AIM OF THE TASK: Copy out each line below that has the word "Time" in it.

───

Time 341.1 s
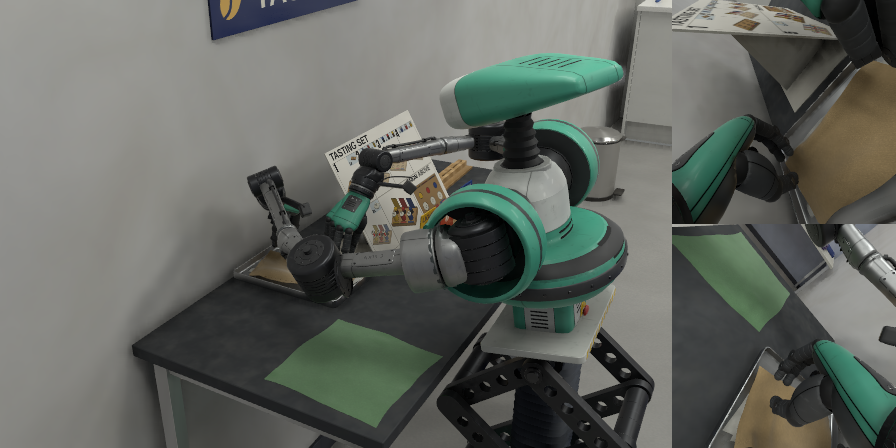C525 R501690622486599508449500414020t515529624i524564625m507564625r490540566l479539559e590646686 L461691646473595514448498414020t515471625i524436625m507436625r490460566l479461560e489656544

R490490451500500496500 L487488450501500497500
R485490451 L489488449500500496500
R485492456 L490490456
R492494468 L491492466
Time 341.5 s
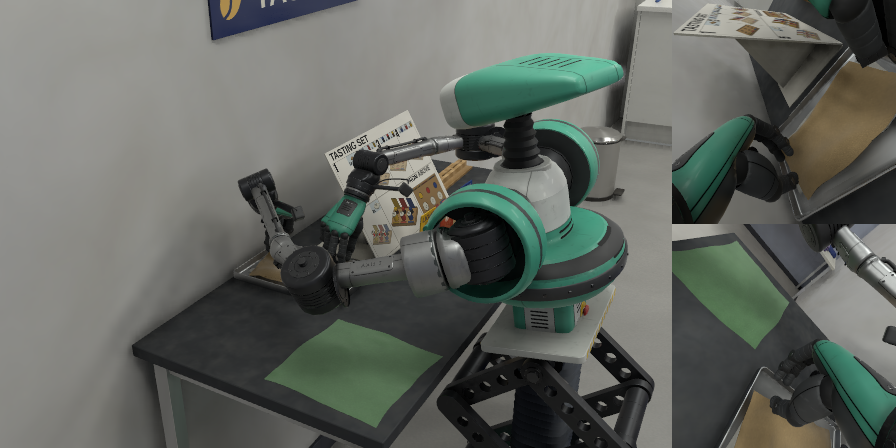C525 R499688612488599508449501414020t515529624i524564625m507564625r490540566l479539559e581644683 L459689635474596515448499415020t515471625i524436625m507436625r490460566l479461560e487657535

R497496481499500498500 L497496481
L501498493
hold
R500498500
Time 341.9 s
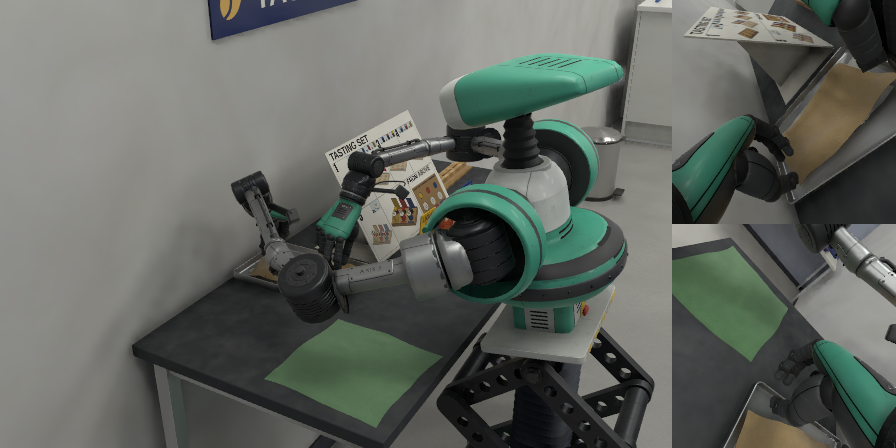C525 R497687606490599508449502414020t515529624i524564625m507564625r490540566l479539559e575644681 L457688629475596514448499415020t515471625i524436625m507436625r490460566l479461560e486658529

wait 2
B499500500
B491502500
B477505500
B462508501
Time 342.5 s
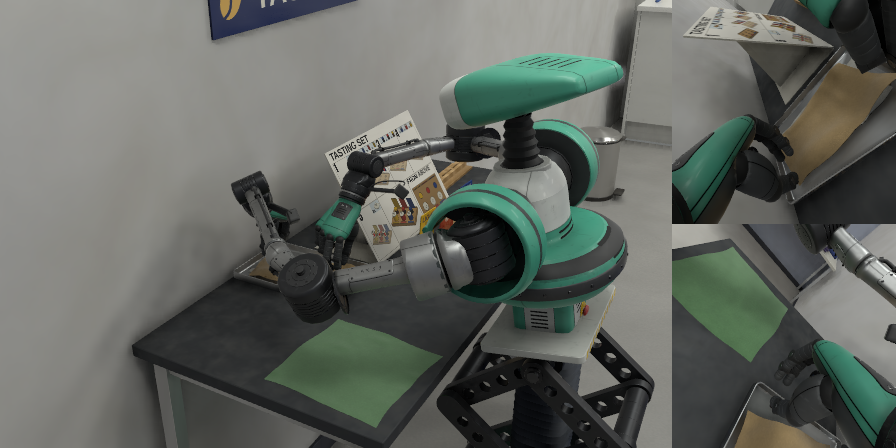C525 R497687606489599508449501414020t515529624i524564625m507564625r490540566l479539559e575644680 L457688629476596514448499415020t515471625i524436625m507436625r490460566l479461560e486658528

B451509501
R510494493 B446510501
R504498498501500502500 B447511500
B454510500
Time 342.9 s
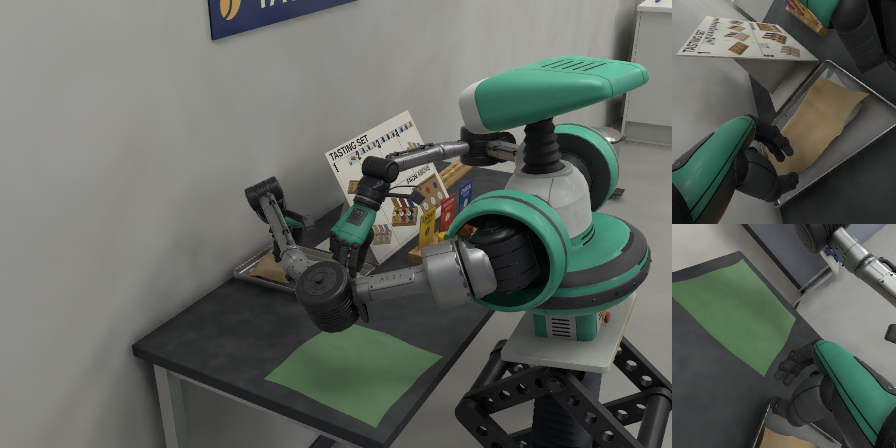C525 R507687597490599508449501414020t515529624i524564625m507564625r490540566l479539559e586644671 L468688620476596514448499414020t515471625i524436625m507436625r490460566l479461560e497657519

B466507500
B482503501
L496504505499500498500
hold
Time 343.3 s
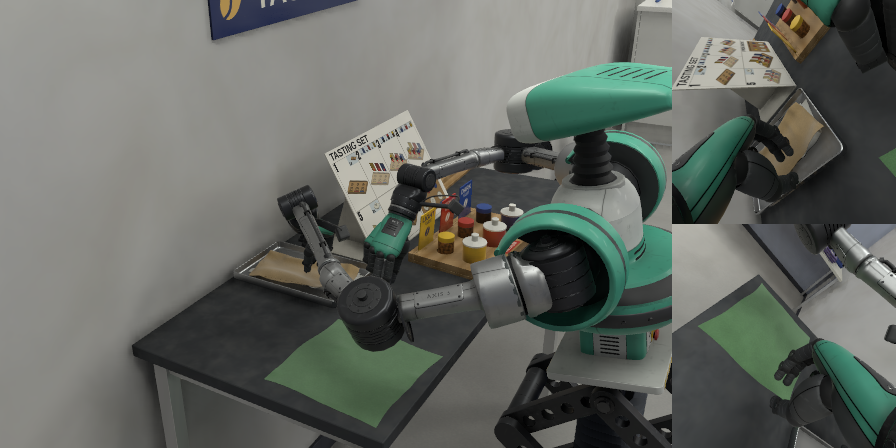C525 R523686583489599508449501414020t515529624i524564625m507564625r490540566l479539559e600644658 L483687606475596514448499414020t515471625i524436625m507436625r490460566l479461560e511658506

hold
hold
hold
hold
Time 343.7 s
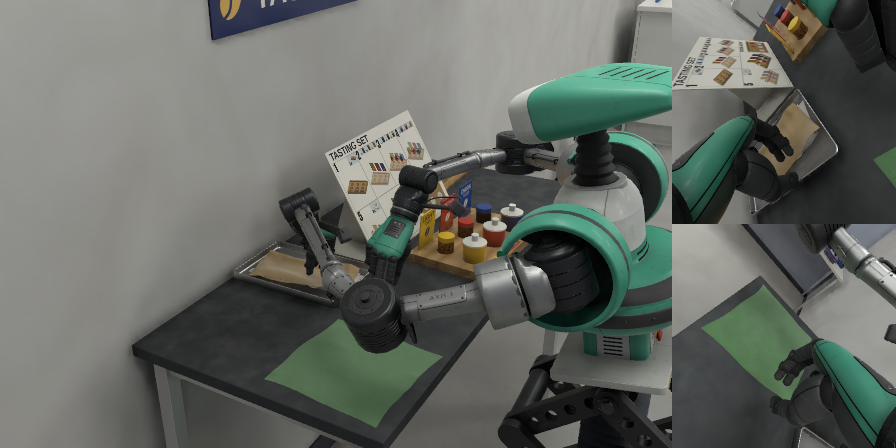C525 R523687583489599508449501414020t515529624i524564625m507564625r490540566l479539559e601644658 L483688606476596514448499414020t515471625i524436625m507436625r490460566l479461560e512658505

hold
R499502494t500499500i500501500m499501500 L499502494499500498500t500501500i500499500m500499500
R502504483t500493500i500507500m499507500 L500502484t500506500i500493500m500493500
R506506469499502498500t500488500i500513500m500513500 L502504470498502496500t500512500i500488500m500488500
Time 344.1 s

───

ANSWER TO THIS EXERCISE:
Time 341.1 s
Time 341.5 s
Time 341.9 s
Time 342.5 s
Time 342.9 s
Time 343.3 s
Time 343.7 s
Time 344.1 s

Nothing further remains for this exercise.